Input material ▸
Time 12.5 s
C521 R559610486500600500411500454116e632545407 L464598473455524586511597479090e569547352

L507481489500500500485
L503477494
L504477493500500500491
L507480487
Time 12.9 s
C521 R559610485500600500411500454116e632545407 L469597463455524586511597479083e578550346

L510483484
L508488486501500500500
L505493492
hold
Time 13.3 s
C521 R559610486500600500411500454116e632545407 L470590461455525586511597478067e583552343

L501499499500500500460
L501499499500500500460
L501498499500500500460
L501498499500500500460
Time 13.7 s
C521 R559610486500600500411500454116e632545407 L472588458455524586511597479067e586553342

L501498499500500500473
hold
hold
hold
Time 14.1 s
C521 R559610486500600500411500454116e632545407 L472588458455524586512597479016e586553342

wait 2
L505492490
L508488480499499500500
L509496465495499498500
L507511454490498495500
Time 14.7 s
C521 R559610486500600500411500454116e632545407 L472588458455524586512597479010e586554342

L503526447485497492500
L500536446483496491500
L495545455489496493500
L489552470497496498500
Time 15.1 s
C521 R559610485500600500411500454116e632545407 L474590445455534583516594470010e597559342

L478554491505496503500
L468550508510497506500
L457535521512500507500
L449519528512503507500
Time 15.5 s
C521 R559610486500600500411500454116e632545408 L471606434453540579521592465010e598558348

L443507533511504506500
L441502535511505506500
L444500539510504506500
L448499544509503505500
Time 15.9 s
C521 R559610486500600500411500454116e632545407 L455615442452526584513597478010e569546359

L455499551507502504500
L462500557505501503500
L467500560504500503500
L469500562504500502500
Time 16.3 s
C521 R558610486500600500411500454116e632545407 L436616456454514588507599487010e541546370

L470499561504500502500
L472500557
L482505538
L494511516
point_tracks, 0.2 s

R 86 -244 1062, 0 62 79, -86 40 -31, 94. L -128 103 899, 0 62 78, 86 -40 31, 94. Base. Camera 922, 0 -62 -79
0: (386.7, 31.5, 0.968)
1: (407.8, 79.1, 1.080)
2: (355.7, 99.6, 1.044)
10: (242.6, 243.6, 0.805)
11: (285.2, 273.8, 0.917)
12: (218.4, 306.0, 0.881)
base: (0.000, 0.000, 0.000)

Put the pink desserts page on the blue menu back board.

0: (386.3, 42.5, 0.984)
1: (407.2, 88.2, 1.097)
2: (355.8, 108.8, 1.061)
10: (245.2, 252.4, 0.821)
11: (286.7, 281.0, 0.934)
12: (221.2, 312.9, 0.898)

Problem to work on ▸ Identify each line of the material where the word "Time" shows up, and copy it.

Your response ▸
Time 12.5 s
Time 12.9 s
Time 13.3 s
Time 13.7 s
Time 14.1 s
Time 14.7 s
Time 15.1 s
Time 15.5 s
Time 15.9 s
Time 16.3 s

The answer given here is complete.